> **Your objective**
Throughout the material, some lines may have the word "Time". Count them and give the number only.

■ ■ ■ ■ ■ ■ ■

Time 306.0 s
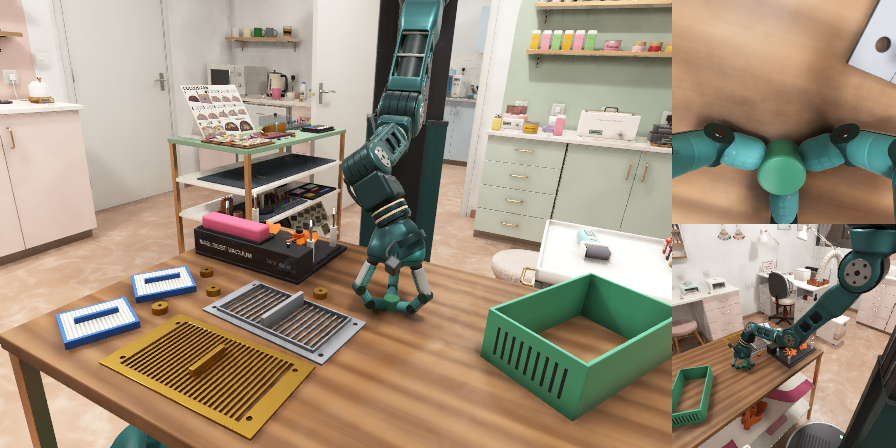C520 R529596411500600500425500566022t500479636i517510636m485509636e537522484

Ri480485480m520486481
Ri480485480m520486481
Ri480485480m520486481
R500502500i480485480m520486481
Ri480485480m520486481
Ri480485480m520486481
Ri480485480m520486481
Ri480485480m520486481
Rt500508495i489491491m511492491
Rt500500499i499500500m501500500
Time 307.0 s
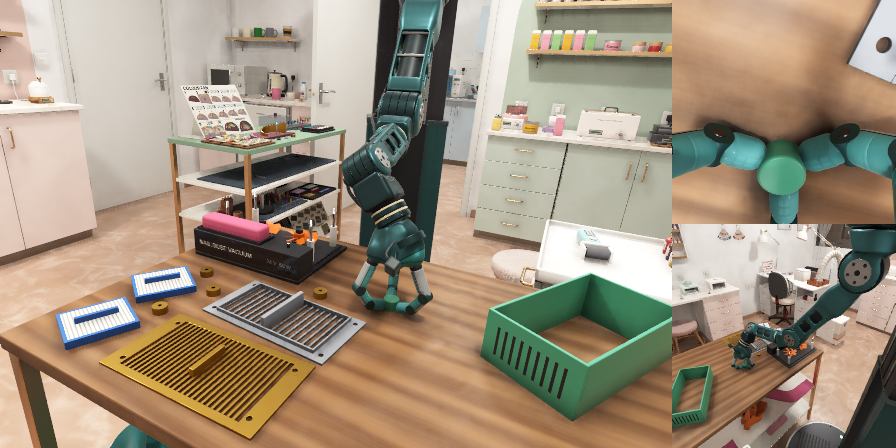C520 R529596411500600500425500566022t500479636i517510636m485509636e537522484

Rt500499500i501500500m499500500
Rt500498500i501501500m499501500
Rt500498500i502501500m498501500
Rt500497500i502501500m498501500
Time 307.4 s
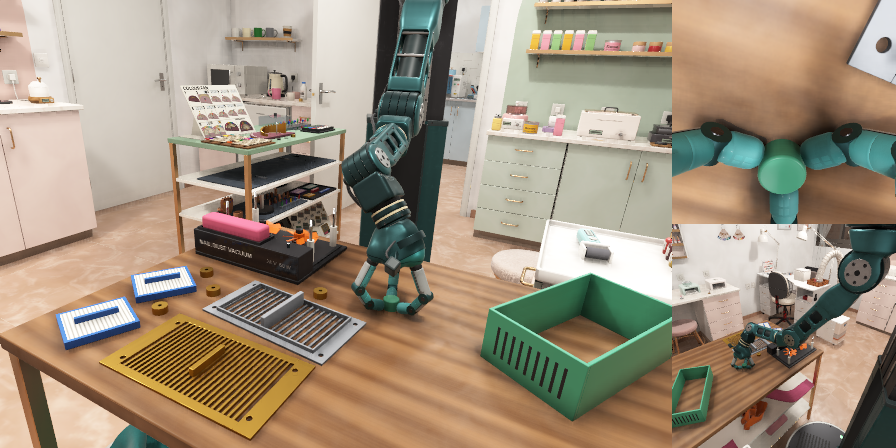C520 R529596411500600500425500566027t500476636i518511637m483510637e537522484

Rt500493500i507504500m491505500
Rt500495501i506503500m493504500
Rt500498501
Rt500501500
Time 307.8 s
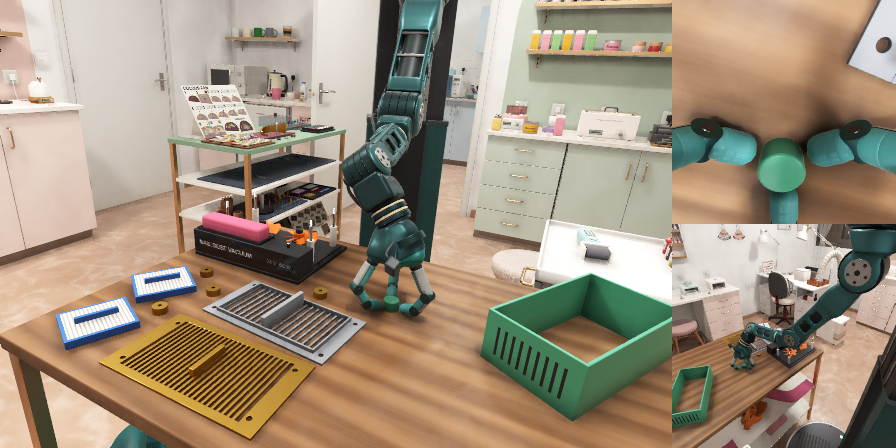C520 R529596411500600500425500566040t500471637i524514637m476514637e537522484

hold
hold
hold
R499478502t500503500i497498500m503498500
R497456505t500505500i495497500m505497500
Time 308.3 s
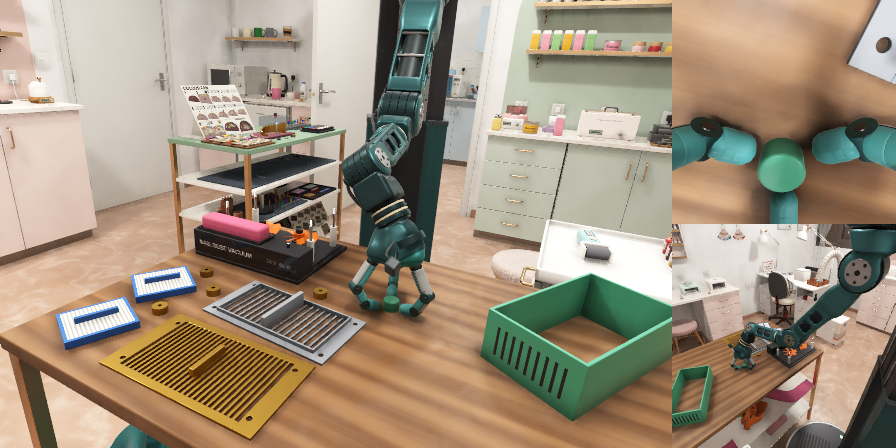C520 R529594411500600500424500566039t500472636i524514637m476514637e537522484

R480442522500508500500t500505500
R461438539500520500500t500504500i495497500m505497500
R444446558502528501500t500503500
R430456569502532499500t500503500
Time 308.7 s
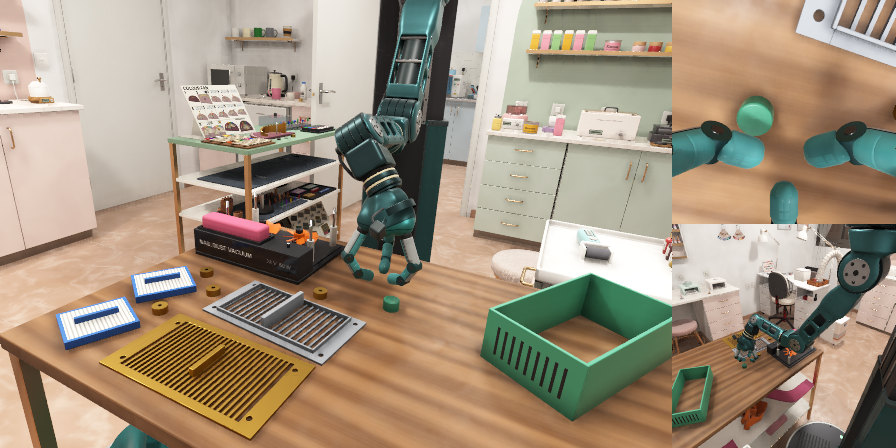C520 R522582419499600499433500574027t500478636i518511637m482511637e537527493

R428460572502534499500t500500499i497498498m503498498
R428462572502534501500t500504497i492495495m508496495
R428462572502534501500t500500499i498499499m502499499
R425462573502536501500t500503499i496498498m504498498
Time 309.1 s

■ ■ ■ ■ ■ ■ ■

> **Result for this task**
7